Übergreifend intensiviert sich der Einsatz neuer Medien in der Weiterbildung,
nicht zuletzt, um den erforderlichen Wandel vollziehen zu können. Neben den
bisherigen »klassischen« Formen des Vermittelns von Lerninhalten im Unternehmen
gewinnen deshalb »neue« Formen zunehmend an Bedeutung. Computergestütztes Lernen
mit Offline-Methoden wird von inzwischen 29 % der Unternehmen genutzt.
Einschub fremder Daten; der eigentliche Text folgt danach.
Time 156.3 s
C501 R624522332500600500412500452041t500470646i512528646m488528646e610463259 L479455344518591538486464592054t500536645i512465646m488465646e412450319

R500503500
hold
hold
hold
Webbased
Training – also das Online-Lernen im Internet, Extranet oder Intranet – findet
bei 13 % der Unternehmen Anwendung.
Im Hinblick auf die Möglichkeiten und Anforderungen des eLearning gewinnt
schließlich auch das Bildungspersonal eine neue Bedeutung. Die Bildungsbetreuer
wandeln sich von Wissensvermittlern zu Begleitern von Lernprozessen. Hierbei
sind entsprechende Qualifikationen und Erfahrungen des Bildungspersonals mit den
Methoden des eLearning von zentraler Bedeutung, und die Lehrenden unterliegen
selbst der Notwendigkeit zur kontinuierlichen Weiterbildung.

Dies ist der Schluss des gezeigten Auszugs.